AS/400 ablösen oder anbinden: So entscheiden Sie 2026

Titan Web Solutions GmbH 7 Min. Lesezeit

Die AS/400 im Lager läuft seit 22 Jahren zuverlässig, jede Bestellung geht über sie, doch der einzige Mitarbeiter, der die RPG-Programme wirklich versteht, geht in zwei Jahren in Pension. Diese Situation kennen viele Geschäftsführer in Fertigungs- und Handelsbetrieben in Wien und Niederösterreich: Die Technik funktioniert, das Wissen dazu verschwindet.
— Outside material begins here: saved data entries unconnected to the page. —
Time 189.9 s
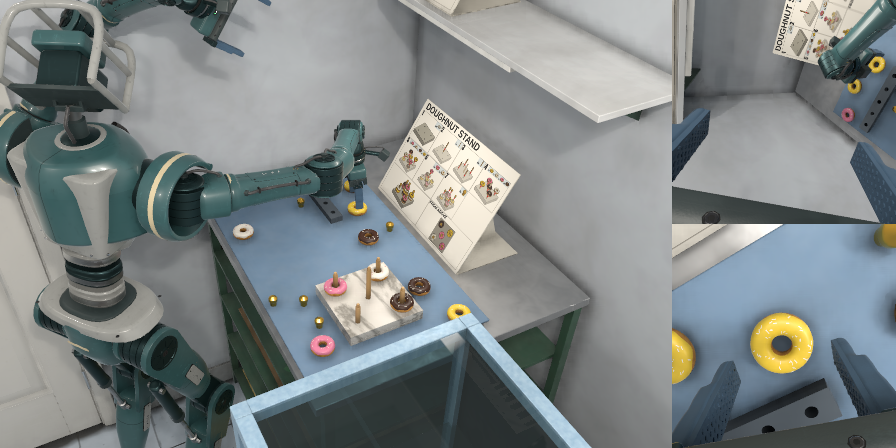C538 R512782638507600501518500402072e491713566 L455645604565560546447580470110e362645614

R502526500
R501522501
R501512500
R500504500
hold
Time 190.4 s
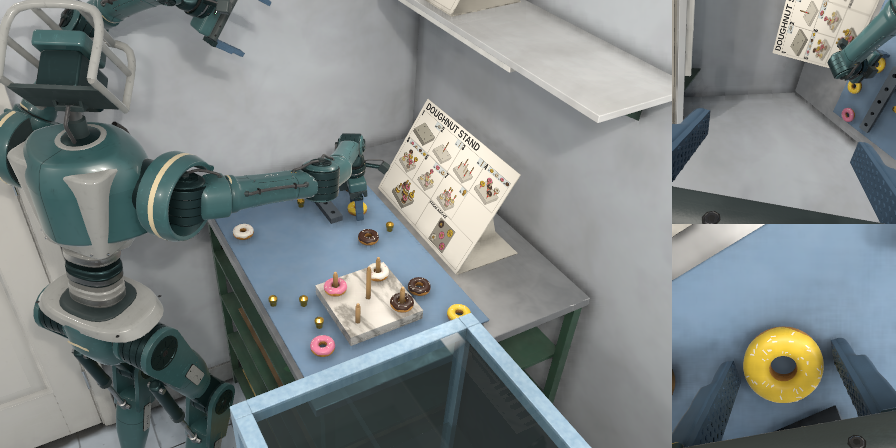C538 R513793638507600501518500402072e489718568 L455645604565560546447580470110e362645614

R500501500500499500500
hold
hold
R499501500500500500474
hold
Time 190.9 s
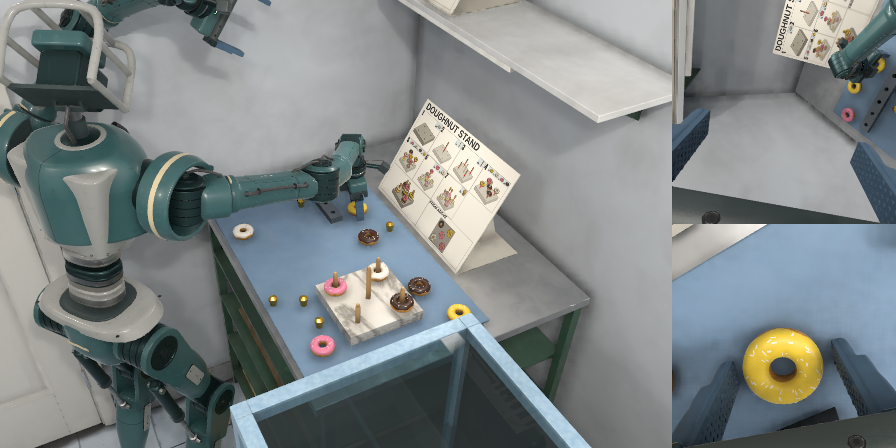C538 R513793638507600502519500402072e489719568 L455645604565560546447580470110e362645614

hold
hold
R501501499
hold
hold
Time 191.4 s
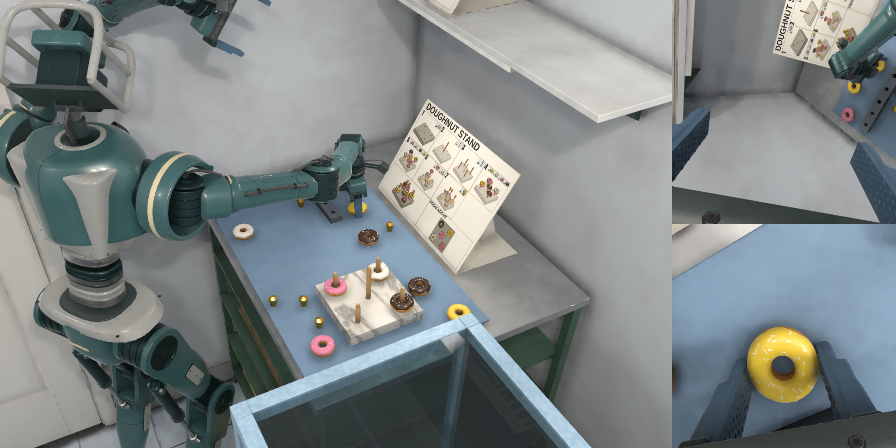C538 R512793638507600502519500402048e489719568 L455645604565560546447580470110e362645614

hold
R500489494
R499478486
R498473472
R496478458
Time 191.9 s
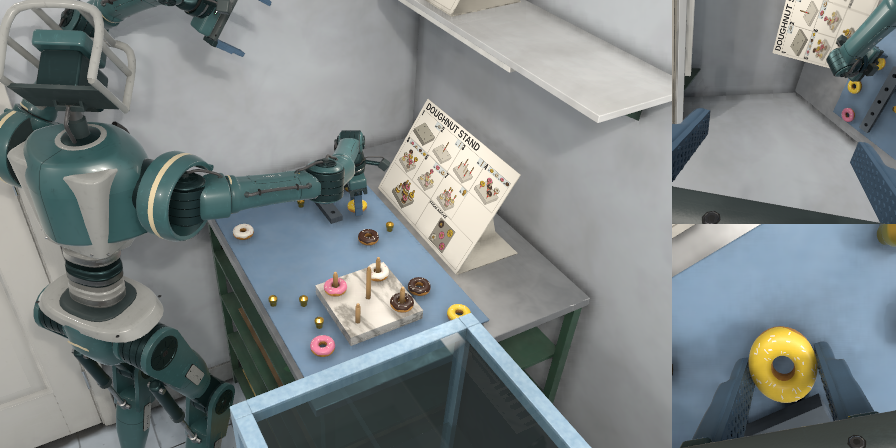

Wer jetzt vor der Frage steht, ob er die AS/400 ablösen oder anbinden soll, braucht keine Grundsatzdebatte, sondern eine Entscheidungsgrundlage.

Warum die AS/400 heute zum Risiko wird, obwohl sie stabil läuft

Das eigentliche Risiko einer AS/400 ist nicht die Technik, sondern das schwindende Know-how dahinter. 69 Prozent der Teilnehmer der Fortra IBM i Marketplace Survey 2026 nennen IBM-i-Skills als ihre größte Sorge, ein Wert, der erstmals seit neun Jahren die Cybersicherheit von Platz eins verdrängt, wie IT Jungle berichtet.

Der Wert ist zudem kein Ausreißer, sondern ein klarer Trend: 2020 lag der Anteil bei 45 Prozent, 2025 bei 60 Prozent, jetzt bei 69 Prozent, ein Anstieg von 24 Prozentpunkten in sieben Jahren. Cybersecurity bleibt mit 64 Prozent weiterhin ein wichtiges Thema, ist gegenüber dem Höchststand von 79 Prozent im Jahr 2024 aber spürbar zurückgegangen. Application Modernization liegt mit 62 Prozent bereits auf Platz drei der genannten Sorgen.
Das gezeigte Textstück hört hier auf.